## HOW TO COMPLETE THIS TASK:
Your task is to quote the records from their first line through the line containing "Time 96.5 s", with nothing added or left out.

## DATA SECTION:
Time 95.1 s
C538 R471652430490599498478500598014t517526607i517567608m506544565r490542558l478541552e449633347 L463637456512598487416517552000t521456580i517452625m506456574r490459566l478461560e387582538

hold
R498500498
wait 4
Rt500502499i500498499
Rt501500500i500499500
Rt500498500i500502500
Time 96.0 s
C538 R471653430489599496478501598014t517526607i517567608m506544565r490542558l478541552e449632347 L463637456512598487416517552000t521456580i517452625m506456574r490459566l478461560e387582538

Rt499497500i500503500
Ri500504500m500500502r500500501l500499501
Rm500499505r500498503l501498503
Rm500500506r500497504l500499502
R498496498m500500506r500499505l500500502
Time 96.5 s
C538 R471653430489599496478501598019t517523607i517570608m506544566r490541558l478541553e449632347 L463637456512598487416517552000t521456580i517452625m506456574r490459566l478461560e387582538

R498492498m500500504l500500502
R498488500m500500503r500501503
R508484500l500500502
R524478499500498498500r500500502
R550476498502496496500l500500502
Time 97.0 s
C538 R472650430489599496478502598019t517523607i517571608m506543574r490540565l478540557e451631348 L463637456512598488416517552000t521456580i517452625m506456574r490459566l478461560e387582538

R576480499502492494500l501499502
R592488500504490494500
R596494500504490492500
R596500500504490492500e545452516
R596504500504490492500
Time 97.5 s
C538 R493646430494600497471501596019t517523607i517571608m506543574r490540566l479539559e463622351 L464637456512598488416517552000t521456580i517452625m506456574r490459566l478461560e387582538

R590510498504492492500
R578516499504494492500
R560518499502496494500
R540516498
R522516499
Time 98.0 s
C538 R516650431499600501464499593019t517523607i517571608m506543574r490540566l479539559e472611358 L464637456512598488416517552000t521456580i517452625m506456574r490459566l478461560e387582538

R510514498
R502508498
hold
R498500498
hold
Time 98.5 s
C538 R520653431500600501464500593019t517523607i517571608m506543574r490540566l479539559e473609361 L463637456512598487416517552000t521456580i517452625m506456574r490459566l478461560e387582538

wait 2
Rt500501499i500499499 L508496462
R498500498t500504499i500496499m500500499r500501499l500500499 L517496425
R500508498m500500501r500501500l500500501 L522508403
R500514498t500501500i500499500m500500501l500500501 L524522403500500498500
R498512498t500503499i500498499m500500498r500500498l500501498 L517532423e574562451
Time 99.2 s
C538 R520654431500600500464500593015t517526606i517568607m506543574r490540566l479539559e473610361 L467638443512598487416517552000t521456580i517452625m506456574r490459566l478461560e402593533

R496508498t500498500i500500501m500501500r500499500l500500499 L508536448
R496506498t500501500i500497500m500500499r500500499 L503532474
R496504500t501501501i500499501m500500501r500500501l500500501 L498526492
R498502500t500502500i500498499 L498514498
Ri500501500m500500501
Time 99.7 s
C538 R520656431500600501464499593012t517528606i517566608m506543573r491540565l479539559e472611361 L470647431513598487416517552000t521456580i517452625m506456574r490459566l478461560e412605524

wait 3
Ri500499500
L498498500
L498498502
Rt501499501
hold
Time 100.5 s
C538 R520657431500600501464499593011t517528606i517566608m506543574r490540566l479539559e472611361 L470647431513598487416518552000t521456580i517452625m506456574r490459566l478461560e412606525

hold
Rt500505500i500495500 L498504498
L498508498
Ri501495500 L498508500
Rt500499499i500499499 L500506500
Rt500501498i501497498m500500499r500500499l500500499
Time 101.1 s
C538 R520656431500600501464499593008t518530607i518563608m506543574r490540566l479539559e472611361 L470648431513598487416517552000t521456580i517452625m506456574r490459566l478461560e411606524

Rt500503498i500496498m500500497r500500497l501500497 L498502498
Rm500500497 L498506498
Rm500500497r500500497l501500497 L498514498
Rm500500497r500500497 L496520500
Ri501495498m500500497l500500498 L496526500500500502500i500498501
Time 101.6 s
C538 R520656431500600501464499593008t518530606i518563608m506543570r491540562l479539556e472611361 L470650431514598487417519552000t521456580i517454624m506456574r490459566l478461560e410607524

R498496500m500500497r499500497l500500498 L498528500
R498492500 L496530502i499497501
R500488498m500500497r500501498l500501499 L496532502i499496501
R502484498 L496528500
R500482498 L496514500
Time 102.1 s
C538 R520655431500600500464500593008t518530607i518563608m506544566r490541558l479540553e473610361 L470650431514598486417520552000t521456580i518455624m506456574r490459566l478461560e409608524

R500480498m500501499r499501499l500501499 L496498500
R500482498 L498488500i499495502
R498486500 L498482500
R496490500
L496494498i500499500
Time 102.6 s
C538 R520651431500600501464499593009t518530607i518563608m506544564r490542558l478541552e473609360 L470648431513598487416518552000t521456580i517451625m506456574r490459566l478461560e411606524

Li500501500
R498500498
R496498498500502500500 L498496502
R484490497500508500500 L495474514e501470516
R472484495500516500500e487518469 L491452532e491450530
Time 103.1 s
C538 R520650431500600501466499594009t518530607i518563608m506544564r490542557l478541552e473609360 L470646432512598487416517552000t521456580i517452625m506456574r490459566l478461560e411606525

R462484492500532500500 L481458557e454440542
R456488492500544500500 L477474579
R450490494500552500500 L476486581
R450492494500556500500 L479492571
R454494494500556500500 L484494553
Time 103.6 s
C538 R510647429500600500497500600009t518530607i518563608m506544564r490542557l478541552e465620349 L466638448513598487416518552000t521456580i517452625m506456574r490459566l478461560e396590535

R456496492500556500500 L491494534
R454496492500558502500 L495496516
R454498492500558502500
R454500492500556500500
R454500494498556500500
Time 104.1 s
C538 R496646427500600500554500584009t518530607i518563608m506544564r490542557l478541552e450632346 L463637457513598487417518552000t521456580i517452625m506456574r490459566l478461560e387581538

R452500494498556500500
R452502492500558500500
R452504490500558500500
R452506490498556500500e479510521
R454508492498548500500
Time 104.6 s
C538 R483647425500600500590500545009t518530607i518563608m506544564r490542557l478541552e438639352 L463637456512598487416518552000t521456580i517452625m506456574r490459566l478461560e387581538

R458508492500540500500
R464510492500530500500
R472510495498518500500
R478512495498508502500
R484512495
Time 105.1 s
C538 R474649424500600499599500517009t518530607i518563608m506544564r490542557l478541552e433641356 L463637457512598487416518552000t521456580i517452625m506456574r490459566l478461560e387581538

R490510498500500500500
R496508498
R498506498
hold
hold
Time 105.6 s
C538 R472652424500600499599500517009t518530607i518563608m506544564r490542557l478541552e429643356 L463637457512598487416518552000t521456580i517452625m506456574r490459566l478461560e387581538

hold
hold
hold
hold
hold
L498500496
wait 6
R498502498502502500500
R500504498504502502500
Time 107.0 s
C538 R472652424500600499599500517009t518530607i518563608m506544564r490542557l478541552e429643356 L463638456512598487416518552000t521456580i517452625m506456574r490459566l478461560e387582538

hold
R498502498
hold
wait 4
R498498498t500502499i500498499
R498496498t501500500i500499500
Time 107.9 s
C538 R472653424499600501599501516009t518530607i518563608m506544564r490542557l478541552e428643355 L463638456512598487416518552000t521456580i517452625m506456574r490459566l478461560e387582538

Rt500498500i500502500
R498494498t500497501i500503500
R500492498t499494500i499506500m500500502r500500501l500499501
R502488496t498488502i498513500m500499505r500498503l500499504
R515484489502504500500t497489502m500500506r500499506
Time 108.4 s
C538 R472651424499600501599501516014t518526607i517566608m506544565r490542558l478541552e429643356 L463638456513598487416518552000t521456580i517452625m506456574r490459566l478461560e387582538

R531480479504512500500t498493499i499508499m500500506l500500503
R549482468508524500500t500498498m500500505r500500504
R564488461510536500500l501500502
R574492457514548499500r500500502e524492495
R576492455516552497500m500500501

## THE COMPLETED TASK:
Time 95.1 s
C538 R471652430490599498478500598014t517526607i517567608m506544565r490542558l478541552e449633347 L463637456512598487416517552000t521456580i517452625m506456574r490459566l478461560e387582538

hold
R498500498
wait 4
Rt500502499i500498499
Rt501500500i500499500
Rt500498500i500502500
Time 96.0 s
C538 R471653430489599496478501598014t517526607i517567608m506544565r490542558l478541552e449632347 L463637456512598487416517552000t521456580i517452625m506456574r490459566l478461560e387582538

Rt499497500i500503500
Ri500504500m500500502r500500501l500499501
Rm500499505r500498503l501498503
Rm500500506r500497504l500499502
R498496498m500500506r500499505l500500502
Time 96.5 s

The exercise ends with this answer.